Que s’est-il passé dans sa tête ? ça te rappelle quelque chose ? Elle n’osait pas chanter, se plantait au piano pour nous donner la note, se levait pour rejoindre les chanteurs en prenant soin de se tenir suffisamment à distance et nous lançait d’un signe de tête, qui pour certains n’était même pas visible tant ils avaient du mal à se reconcentrer après le moment suspendu que nous venions de vivre. Cette deuxième tentative fut pire que lamentable, véritablement cacophonique.

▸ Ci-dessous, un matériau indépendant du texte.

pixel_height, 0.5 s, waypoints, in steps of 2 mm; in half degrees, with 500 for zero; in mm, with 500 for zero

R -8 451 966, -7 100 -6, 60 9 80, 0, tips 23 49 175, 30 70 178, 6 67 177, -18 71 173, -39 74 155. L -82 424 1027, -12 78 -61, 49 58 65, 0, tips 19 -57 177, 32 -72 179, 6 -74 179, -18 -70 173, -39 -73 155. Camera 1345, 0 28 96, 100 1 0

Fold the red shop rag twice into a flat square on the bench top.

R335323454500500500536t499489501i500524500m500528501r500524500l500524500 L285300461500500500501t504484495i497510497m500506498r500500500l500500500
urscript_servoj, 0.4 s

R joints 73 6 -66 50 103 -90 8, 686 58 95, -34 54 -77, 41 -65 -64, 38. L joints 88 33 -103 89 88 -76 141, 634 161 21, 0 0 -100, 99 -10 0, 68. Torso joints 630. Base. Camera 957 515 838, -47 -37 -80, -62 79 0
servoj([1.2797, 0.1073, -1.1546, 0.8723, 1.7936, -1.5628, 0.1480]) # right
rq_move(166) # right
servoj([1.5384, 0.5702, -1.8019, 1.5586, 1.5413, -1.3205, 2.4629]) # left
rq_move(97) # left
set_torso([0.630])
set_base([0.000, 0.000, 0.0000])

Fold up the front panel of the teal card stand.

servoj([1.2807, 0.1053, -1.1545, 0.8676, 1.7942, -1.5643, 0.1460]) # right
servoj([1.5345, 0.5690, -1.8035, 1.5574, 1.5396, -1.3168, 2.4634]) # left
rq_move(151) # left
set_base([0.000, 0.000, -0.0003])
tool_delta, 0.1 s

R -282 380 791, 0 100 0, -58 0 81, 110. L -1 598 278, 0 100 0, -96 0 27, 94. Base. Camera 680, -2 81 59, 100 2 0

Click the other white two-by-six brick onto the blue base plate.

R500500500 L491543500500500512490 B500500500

Nos deux candidates partirent, ce fût le moment du débat. Il fallait choisir. Je n’ai toujours pas compris pourquoi celui-ci dura une bonne heure tant la réponse me paraissait évidente. Peut-être aujourd’hui saurais-tu me l’expliquer ? Avec la tempérance qui me caractérise, je me souviens avoir décrété que si ce n’était pas Sophie qui était retenue, j’arrêterais tout bonnement la chorale tant l’autre candidate m’avait donné le bourdon. De ton côté, toujours excellent médiateur, tu avais cherché à trouver les atouts et points de difficulté de chacune de nos deux prétendantes. L’une avait une maturité qui pourrait nous apporter une techniques indiscutable (mais mon dieu quel ennui), l’autre avait un enthousiasme communicatif (et surtout quelle autorité naturelle à 22 ans !)… bref, j’étais absolument incapable d’entendre les arguments en faveur de cette pauvre compétitrice sans saveur ni odeur (et heureusement !). La jeunesse était aux yeux de certains un handicap lourd, tandis que d’autres étaient tout simplement fascinés. Et Dieu merci, la jeunesse finit par l’emporter.
Et la COVID nous tomba dessus. Fin de la chorale pour toi pensais-tu, tu étais mort de trouille. Mais la jeunesse maitrisant la technologie, chaque lundi soir, nous poursuivîmes nos répétitions, toi y compris, en visio, chacun chez nous. Elle alla même jusqu’à jouer la fantaisie de nous initier à Ella Fitzgerald et son fameux Zoom, zoom, zoom. Finie la terreur du virus, le bonheur du chant nous emporta tous. Nous chantions devant notre micro (ordinateur) à pleins poumons et dès que les restrictions s’allégèrent nous nous retrouvâmes, une quinzaine d’enragés, le dimanche après-midi, chez l’un d’entre nous, toutes fenêtres ouvertes, à répéter, nos bouches et narines recouvertes du masque réglementaire. Le sourire de Sophie nous manquait mais ses yeux brûlaient toujours au-dessus de cet horrible travestissement et sa voix restait aussi limpide et envoutante qu’au premier jour. Nous étions contaminés. Quelle était belle cette contagion du bonheur de gazouiller à l’unisson.
Et un jour Sophie nous a annoncé son départ. Une proposition magnifique, chef d’orchestre, son rêve, l’obligeait à son tour à déménager. Un crève-cœur, un arrache chœur. Sidération. Nous n’étions même pas capables de pleurer. Cette fois, c’était certain, nous ne nous en relèverions pas.
Aujourd’hui, nous sommes plus de cinquante choristes et c’est toujours avec une fierté immense que toi ou moi, dans un diner en ville, lorsqu’un amateur de musique évoque son dernier concert, en Chine, en Finlande, ou ailleurs nous disons fièrement « Ah, Sophie ? Vous la connaissez ? Elle a été notre chef de chœur durant trois ans, nous avons grandi ensemble ! ».